Tajemnicze spotkanie Dudy z szefami PZPN i UEFA. Czy ustawa Nitrasa ma szansę na przetrwanie?
2024-12-05
Autor: Anna
Prezydent Andrzej Duda spotkał się z Aleksandrem Ceferinem, szefem UEFA, oraz Cezarym Kuleszą, prezesem PZPN, w Pałacu Prezydenckim. Choć ich obecność w Warszawie była związana z galą z okazji 105-lecia Polskiego Związku Piłki Nożnej, to prawdziwe kulisy wydarzeń rozegrały się podczas ich poufnych rozmów.

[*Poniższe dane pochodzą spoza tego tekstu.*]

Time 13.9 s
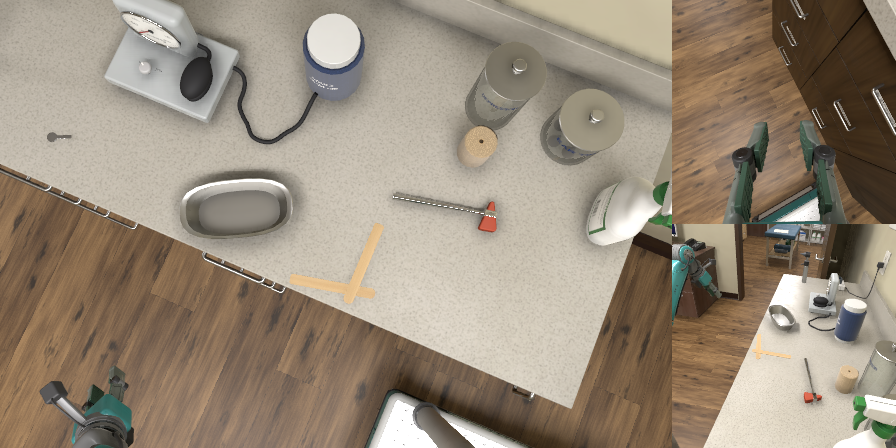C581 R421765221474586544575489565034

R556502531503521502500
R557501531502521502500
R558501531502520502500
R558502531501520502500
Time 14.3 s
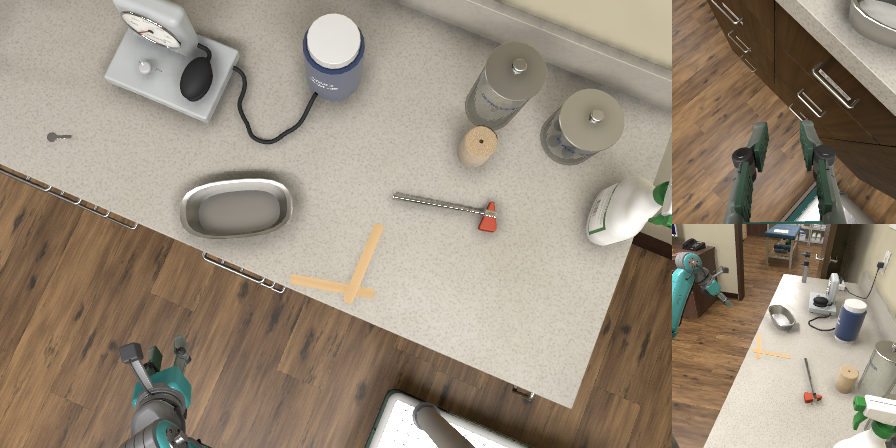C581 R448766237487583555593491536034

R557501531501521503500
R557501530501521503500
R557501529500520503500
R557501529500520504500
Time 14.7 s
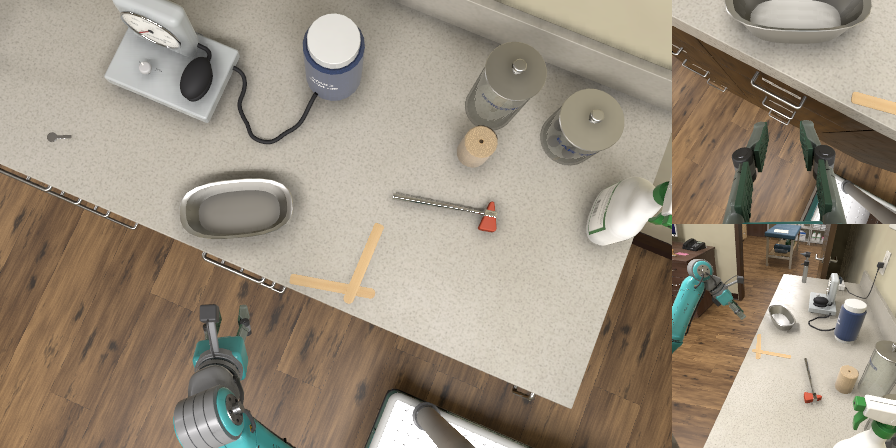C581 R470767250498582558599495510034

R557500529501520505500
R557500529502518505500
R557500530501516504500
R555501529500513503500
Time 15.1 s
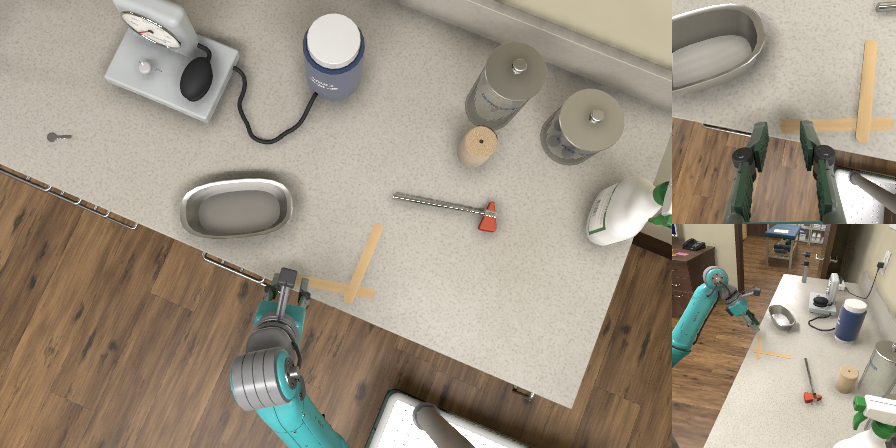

Z informacji uzyskanych przez serwis Weszlo.com, wynika, że Ceferin miał namawiać Dudy do wetowania kontrowersyjnej ustawy autorstwa ministra Nitrasa, bądź przynajmniej skierowania jej do Trybunału Konstytucyjnego. Ustawa ta, która wprowadza parytet płci w zarządach sportowych związków, zakłada, że 30% miejsc powinno być zajmowane przez kobiety. Dla PZPN oznaczałoby to konieczność zajęcia przez nie sześciu z osiemnastu miejsc, co spotkało się z dużym oporem ze strony Związku.
Wojna między PZPN a Ministerstwem Sportu zdaje się być nieunikniona, a Kulesza oraz jego współpracownicy nie zamierzają podporządkować się nowym przepisom. Ustawa przeszła już przez Sejm i czeka teraz na decyzję Senatu. Jeśli ustawa ta zyska aprobatę w izbie wyższej, trafi do prezydenta, który ma trzy opcje: podpisać ją, zawetować lub skierować do Trybunału Konstytucyjnego.
Warto zauważyć, że czas jest kluczowy. Nowe regulacje mają wejść w życie 1 stycznia 2025 roku, co może kolidować z zaplanowanymi wyborami w PZPN, które mają się odbyć w czerwcu lub sierpniu 2024 roku. Władze Związku są w trudnej sytuacji, mając na uwadze konieczność dostosowania się do nowych wymogów płci – co w praktyce mogłoby zmienić wewnętrzną strukturę zarządu.
PZPN nie składa broni, mając na uwadze, że w przypadku podpisania ustawy przez prezydenta, możliwe jest skorzystanie z tzw. opcji 'atomowej', która może grozić wykluczeniem polskiej reprezentacji oraz klubów z europejskich i światowych rozgrywek. Pytanie, które się nasuwa, brzmi: na ile skuteczne będą działania Ceferina, aby ochronić polski futbol przed tego rodzaju katastrofą? Czy Duda zdecyduje się na hura-ewentualizm, czy raczej na odpowiedzialność w trudnych czasach?